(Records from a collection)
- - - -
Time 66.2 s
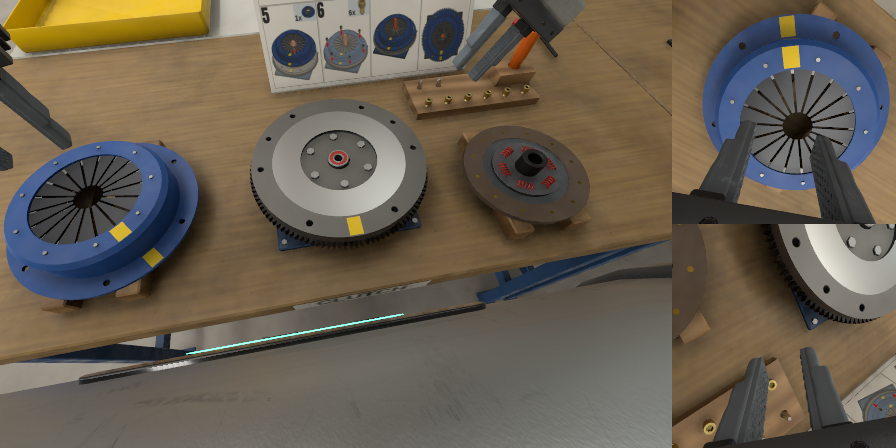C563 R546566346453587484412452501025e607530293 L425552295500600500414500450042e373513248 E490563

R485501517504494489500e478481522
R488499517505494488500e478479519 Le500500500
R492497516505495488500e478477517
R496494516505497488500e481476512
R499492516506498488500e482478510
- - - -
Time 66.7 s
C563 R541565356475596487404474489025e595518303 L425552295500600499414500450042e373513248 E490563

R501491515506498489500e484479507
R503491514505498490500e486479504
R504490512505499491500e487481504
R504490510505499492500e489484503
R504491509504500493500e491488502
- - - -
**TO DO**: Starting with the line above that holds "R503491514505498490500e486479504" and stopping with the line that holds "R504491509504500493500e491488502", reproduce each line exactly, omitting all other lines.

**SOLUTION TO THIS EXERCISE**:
R503491514505498490500e486479504
R504490512505499491500e487481504
R504490510505499492500e489484503
R504491509504500493500e491488502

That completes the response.